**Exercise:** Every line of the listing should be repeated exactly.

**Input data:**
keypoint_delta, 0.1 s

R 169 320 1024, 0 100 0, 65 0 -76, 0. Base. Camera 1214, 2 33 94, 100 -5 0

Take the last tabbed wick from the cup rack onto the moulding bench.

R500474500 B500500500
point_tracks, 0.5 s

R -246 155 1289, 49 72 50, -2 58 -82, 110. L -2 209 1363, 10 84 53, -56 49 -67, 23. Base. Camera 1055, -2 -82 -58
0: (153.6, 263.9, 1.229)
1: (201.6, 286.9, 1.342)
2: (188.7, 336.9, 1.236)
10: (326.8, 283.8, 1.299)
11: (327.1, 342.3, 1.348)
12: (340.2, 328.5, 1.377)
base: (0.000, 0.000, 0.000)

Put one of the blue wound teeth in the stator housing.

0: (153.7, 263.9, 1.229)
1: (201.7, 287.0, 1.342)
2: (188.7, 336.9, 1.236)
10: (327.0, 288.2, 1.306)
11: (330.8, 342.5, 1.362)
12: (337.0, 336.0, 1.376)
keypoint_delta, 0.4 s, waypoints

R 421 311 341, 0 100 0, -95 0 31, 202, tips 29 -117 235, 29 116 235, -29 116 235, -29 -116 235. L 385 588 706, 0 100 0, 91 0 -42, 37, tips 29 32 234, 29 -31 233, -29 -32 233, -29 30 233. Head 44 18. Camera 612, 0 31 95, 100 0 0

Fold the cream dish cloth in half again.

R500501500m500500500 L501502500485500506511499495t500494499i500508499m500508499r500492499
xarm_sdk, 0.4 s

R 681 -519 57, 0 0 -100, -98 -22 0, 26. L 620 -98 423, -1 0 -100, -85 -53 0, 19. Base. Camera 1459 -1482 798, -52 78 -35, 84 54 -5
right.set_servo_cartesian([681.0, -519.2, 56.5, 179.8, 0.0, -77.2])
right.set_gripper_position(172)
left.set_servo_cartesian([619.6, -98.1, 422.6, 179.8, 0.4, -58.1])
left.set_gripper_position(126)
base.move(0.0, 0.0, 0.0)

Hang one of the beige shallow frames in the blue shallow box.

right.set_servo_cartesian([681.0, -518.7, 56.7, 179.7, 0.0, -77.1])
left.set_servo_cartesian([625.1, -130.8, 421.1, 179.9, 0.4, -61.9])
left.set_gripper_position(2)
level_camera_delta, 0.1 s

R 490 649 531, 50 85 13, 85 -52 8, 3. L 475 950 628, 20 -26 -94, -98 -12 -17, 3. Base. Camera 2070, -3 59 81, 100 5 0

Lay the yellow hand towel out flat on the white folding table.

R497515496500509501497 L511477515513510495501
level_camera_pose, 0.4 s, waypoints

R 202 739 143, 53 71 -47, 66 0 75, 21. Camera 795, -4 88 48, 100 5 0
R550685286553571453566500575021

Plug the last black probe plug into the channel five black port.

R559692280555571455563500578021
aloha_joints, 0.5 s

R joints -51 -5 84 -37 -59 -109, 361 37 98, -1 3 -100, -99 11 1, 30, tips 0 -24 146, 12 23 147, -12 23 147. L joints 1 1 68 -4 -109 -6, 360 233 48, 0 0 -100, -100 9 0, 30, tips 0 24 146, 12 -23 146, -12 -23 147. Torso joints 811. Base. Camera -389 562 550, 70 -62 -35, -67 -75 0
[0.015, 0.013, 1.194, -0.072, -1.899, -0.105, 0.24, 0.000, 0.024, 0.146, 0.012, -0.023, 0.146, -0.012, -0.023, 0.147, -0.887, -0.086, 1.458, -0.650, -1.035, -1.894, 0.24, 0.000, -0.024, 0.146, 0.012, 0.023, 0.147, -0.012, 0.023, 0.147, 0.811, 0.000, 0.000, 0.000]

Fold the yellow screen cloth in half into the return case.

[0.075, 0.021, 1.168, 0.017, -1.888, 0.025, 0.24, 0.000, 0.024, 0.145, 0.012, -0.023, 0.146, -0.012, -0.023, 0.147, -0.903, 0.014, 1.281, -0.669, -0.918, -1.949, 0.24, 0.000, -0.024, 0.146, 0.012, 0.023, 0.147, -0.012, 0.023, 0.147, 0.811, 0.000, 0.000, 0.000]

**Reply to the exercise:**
keypoint_delta, 0.1 s

R 169 320 1024, 0 100 0, 65 0 -76, 0. Base. Camera 1214, 2 33 94, 100 -5 0

Take the last tabbed wick from the cup rack onto the moulding bench.

R500474500 B500500500
point_tracks, 0.5 s

R -246 155 1289, 49 72 50, -2 58 -82, 110. L -2 209 1363, 10 84 53, -56 49 -67, 23. Base. Camera 1055, -2 -82 -58
0: (153.6, 263.9, 1.229)
1: (201.6, 286.9, 1.342)
2: (188.7, 336.9, 1.236)
10: (326.8, 283.8, 1.299)
11: (327.1, 342.3, 1.348)
12: (340.2, 328.5, 1.377)
base: (0.000, 0.000, 0.000)

Put one of the blue wound teeth in the stator housing.

0: (153.7, 263.9, 1.229)
1: (201.7, 287.0, 1.342)
2: (188.7, 336.9, 1.236)
10: (327.0, 288.2, 1.306)
11: (330.8, 342.5, 1.362)
12: (337.0, 336.0, 1.376)
keypoint_delta, 0.4 s, waypoints

R 421 311 341, 0 100 0, -95 0 31, 202, tips 29 -117 235, 29 116 235, -29 116 235, -29 -116 235. L 385 588 706, 0 100 0, 91 0 -42, 37, tips 29 32 234, 29 -31 233, -29 -32 233, -29 30 233. Head 44 18. Camera 612, 0 31 95, 100 0 0

Fold the cream dish cloth in half again.

R500501500m500500500 L501502500485500506511499495t500494499i500508499m500508499r500492499
xarm_sdk, 0.4 s

R 681 -519 57, 0 0 -100, -98 -22 0, 26. L 620 -98 423, -1 0 -100, -85 -53 0, 19. Base. Camera 1459 -1482 798, -52 78 -35, 84 54 -5
right.set_servo_cartesian([681.0, -519.2, 56.5, 179.8, 0.0, -77.2])
right.set_gripper_position(172)
left.set_servo_cartesian([619.6, -98.1, 422.6, 179.8, 0.4, -58.1])
left.set_gripper_position(126)
base.move(0.0, 0.0, 0.0)

Hang one of the beige shallow frames in the blue shallow box.

right.set_servo_cartesian([681.0, -518.7, 56.7, 179.7, 0.0, -77.1])
left.set_servo_cartesian([625.1, -130.8, 421.1, 179.9, 0.4, -61.9])
left.set_gripper_position(2)
level_camera_delta, 0.1 s

R 490 649 531, 50 85 13, 85 -52 8, 3. L 475 950 628, 20 -26 -94, -98 -12 -17, 3. Base. Camera 2070, -3 59 81, 100 5 0

Lay the yellow hand towel out flat on the white folding table.

R497515496500509501497 L511477515513510495501
level_camera_pose, 0.4 s, waypoints

R 202 739 143, 53 71 -47, 66 0 75, 21. Camera 795, -4 88 48, 100 5 0
R550685286553571453566500575021

Plug the last black probe plug into the channel five black port.

R559692280555571455563500578021
aloha_joints, 0.5 s

R joints -51 -5 84 -37 -59 -109, 361 37 98, -1 3 -100, -99 11 1, 30, tips 0 -24 146, 12 23 147, -12 23 147. L joints 1 1 68 -4 -109 -6, 360 233 48, 0 0 -100, -100 9 0, 30, tips 0 24 146, 12 -23 146, -12 -23 147. Torso joints 811. Base. Camera -389 562 550, 70 -62 -35, -67 -75 0
[0.015, 0.013, 1.194, -0.072, -1.899, -0.105, 0.24, 0.000, 0.024, 0.146, 0.012, -0.023, 0.146, -0.012, -0.023, 0.147, -0.887, -0.086, 1.458, -0.650, -1.035, -1.894, 0.24, 0.000, -0.024, 0.146, 0.012, 0.023, 0.147, -0.012, 0.023, 0.147, 0.811, 0.000, 0.000, 0.000]

Fold the yellow screen cloth in half into the return case.

[0.075, 0.021, 1.168, 0.017, -1.888, 0.025, 0.24, 0.000, 0.024, 0.145, 0.012, -0.023, 0.146, -0.012, -0.023, 0.147, -0.903, 0.014, 1.281, -0.669, -0.918, -1.949, 0.24, 0.000, -0.024, 0.146, 0.012, 0.023, 0.147, -0.012, 0.023, 0.147, 0.811, 0.000, 0.000, 0.000]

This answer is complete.